Some 65.3 percent said they had been unable to find employment registered with Turkey’s social security system after their dismissal.
The report found that a favorable outcome in criminal proceedings often had no effect on the administrative penalties imposed on respondents.
Among those who reported the outcome of a criminal case, 48.3 percent had been acquitted, had charges dismissed or had received a decision of non-prosecution, a larger share than those convicted.
The report said nearly two-thirds of respondents cleared of criminal liability still could not find registered employment and more than two-thirds continued to encounter employment rejection because of their KHK status. No acquitted respondent reported being reinstated to public service.
Some respondents who were eventually acquitted said they had spent between nine days and two years in pretrial detention, while proceedings ending in acquittal lasted between four and nine years.
The report identified an administrative designation known as “36/OHAL/KHK” as a mechanism that continues to make the dismissals visible years later.
The code appears in records held by Turkey’s Social Security Institution and Turkish Employment Agency and can be seen during formal employment procedures.
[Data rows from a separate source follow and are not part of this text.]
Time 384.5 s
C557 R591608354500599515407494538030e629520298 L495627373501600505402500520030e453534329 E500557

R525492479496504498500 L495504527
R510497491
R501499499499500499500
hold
Some respondents also reported encountering related warnings during banking, land registry, notarial and welfare transactions.
More than half of respondents, 52.9 percent, said they had encountered the designation in government records.
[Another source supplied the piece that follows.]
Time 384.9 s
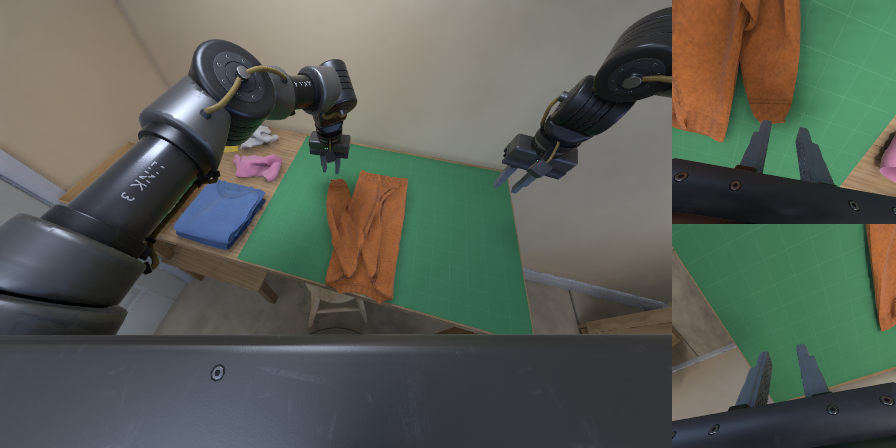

FIDU said the system reproduces discrimination automatically because the designation contains no record of an acquittal, no expiration date and no clear procedure through which an individual can challenge its use.
Respondents reported loan and credit applications being rejected, routine banking transactions being blocked and their names being marked as problematic or suspicious during property transactions despite the absence of a court order restricting their assets.
The report also found that the effects extended to family members.
Some 35.7 percent of respondents said a first-degree relative had also been dismissed under an emergency decree. Another 29.7 percent said a spouse or child without KHK status had faced discrimination because of the respondent’s dismissal.
Reported cases included children barred from entering professions such as policing, spouses removed from doctoral programs and family members encountering restrictions in employment and financial transactions.
Turkey established the State of Emergency Inquiry Commission to review dismissals and other emergency measures. The commission completed its work in January 2023 after accepting 17,960 of 127,292 applications and rejecting 109,332.
Ali Özkaya, a lawmaker from Erdoğan’s ruling Justice and Development Party (AKP), told parliament in January that 24,368 of the 162,239 dismissed public servants had been reinstated.
Özkaya defended the government’s approach, arguing that an acquittal in a criminal case did not require the administration to rehire a person because criminal liability and disciplinary standards were separate matters.
FIDU said the separation of the criminal and administrative processes had instead allowed permanent sanctions to survive even when courts found no criminal liability.
The report cited the European Court of Human Rights’ 2023 judgment in Yüksel Yalçınkaya v. Turkey and its May 2026 ruling in Yasak v. Turkey, both of which raised concerns about convictions of people accused of Gülen movement links without an adequate assessment of individual criminal responsibility.
FIDU called on Turkey to remove the Code 36 designation from state databases, automatically reinstate people acquitted or cleared of charges, repeal professional bans not based on individual court findings and provide compensation to affected families.
It also urged the European Union to make progress on the treatment of dismissed public servants a condition for any upgrade in relations with Turkey and to consider KHK dismissal status when assessing asylum and subsidiary protection applications.
The report is available in English and Turkish on FIDU’s website.